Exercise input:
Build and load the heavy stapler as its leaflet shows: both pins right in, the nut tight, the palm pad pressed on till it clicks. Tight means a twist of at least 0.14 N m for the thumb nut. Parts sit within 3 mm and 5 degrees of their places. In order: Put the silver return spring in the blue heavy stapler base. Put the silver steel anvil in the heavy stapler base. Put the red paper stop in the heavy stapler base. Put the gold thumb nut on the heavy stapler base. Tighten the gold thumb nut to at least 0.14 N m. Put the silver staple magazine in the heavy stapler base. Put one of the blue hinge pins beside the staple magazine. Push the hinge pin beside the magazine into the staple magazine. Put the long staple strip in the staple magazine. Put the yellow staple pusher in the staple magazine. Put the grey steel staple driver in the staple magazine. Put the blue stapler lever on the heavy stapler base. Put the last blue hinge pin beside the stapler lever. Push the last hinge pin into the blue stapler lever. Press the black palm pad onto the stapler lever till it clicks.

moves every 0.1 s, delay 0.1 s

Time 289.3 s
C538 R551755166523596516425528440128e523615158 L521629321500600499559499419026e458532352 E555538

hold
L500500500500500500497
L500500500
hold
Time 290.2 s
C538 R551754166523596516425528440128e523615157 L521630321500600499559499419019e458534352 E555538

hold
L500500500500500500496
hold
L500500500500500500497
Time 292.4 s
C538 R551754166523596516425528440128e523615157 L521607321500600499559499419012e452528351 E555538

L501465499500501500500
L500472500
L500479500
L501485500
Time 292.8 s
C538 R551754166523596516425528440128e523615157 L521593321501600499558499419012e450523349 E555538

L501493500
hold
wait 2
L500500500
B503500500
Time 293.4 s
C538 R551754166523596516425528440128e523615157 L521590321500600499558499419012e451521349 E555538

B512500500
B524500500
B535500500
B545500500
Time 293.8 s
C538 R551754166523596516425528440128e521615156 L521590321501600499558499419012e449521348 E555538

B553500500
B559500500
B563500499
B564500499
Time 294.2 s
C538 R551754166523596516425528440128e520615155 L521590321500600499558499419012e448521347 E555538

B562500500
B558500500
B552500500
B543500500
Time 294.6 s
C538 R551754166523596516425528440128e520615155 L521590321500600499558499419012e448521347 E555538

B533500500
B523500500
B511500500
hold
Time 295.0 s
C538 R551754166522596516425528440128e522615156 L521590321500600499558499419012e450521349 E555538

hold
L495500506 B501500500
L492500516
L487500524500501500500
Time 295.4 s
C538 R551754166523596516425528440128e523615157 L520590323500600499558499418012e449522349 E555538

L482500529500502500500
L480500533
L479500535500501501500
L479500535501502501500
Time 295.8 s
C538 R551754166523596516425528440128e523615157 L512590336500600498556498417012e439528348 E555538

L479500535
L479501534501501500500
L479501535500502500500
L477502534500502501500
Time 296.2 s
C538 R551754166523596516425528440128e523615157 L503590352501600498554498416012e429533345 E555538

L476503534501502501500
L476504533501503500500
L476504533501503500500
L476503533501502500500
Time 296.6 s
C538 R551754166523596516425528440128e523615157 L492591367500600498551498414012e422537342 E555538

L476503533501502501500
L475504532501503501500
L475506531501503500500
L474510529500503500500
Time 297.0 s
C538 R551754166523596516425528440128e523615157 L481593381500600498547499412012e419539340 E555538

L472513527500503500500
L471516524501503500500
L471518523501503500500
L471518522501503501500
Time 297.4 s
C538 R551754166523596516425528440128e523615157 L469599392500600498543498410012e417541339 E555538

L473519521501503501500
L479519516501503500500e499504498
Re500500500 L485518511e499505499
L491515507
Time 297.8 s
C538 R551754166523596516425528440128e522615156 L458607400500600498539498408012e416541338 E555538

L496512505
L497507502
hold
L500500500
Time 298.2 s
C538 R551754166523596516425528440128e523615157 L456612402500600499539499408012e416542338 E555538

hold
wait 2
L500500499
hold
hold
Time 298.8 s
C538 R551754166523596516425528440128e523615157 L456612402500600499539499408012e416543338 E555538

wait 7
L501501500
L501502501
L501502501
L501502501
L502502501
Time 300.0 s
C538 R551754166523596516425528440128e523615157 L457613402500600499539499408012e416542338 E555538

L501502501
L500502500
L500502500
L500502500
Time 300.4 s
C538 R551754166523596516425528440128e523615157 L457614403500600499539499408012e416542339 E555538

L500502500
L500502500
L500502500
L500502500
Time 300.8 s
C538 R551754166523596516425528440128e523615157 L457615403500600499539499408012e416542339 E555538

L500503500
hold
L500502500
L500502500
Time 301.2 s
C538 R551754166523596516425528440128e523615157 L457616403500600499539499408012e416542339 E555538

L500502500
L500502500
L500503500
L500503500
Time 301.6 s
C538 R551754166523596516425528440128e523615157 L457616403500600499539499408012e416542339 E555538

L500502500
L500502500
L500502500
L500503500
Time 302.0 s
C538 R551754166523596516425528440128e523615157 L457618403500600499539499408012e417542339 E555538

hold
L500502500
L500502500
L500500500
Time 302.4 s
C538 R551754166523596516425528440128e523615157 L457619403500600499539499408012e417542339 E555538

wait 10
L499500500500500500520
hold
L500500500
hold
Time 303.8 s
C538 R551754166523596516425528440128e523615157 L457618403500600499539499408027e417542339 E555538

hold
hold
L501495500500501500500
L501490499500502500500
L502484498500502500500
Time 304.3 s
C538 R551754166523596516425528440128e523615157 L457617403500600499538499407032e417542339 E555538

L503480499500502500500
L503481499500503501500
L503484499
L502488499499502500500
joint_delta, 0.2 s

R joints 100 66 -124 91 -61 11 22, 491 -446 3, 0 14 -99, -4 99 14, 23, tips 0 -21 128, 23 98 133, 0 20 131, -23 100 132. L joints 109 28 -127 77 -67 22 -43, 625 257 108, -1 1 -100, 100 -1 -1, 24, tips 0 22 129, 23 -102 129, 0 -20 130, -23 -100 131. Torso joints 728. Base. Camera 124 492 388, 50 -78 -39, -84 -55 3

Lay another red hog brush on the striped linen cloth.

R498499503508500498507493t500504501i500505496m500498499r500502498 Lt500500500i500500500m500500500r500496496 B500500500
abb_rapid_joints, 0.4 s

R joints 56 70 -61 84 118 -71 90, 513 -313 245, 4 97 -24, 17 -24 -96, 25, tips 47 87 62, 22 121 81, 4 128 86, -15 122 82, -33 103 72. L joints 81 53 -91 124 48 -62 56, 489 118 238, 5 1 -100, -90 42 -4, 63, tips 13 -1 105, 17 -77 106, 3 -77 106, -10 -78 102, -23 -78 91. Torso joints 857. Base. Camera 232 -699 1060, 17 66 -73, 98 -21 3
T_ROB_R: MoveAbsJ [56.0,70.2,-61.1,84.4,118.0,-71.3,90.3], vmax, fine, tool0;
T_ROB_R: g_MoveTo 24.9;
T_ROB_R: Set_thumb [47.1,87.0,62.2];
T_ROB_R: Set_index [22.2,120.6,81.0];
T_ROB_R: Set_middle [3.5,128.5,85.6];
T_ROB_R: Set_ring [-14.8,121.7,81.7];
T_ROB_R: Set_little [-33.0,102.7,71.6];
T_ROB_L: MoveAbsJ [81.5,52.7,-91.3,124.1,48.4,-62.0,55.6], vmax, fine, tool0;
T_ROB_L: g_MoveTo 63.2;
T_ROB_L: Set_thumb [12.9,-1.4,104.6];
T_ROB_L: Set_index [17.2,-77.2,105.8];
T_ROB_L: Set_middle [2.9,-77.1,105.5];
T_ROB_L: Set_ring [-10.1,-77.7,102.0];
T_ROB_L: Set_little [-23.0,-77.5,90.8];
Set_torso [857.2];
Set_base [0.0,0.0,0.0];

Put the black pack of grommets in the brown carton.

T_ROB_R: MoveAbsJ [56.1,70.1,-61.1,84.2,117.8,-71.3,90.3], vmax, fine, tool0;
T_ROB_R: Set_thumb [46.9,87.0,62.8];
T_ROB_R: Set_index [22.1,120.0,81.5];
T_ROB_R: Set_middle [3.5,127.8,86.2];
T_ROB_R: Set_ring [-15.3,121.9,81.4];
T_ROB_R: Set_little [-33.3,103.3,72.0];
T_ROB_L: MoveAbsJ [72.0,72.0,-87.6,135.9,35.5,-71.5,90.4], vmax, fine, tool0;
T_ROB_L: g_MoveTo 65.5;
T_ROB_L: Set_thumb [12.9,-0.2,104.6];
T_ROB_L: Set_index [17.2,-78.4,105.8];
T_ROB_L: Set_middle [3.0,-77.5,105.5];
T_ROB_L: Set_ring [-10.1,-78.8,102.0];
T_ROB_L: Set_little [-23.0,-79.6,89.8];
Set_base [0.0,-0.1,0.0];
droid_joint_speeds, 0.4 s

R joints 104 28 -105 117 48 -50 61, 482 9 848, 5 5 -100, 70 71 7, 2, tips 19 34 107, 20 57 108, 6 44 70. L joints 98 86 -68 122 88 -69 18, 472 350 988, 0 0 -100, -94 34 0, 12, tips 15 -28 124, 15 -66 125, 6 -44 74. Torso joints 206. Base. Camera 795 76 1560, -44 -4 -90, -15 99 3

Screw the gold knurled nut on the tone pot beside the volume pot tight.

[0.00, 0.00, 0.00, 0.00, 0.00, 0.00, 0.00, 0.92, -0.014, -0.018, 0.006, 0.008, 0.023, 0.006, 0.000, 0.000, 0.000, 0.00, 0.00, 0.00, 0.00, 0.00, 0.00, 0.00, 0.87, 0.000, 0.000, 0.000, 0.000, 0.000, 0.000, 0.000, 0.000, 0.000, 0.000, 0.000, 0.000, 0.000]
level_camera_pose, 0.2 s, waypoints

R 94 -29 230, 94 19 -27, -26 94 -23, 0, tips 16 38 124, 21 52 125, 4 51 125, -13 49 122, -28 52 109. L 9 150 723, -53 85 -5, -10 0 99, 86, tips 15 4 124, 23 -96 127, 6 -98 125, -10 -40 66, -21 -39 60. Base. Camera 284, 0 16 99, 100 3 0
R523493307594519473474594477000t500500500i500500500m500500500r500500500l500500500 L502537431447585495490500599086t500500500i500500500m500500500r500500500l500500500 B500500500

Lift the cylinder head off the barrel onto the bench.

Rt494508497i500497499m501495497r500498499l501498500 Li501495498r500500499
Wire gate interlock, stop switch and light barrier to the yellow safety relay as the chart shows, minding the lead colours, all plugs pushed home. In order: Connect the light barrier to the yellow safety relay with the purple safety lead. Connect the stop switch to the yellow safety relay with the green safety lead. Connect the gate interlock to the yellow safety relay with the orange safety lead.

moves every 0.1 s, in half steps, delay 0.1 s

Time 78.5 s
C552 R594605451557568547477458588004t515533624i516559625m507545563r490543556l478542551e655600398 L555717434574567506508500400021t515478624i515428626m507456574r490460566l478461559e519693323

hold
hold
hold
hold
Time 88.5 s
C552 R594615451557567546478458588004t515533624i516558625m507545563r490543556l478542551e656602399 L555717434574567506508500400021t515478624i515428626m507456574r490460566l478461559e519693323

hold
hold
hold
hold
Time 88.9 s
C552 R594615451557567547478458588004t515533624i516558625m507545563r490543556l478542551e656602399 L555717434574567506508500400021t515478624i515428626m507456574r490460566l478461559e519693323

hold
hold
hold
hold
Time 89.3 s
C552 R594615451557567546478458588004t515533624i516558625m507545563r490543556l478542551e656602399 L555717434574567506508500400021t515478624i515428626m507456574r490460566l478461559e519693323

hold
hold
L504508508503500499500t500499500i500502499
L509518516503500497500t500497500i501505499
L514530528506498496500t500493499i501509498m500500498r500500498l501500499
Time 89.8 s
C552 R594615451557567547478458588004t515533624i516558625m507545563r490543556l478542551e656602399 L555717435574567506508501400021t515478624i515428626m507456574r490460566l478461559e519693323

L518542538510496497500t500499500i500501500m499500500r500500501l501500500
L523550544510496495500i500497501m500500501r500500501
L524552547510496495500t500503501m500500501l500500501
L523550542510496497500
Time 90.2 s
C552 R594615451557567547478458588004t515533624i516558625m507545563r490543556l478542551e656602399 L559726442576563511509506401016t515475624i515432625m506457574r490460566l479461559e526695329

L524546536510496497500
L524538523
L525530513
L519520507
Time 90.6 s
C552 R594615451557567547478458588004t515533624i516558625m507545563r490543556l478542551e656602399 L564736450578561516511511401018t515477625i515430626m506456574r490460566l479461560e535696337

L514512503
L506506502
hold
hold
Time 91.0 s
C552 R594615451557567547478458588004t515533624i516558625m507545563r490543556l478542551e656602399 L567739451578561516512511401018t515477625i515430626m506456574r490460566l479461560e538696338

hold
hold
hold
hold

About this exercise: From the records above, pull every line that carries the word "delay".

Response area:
moves every 0.1 s, delay 0.1 s
moves every 0.1 s, in half steps, delay 0.1 s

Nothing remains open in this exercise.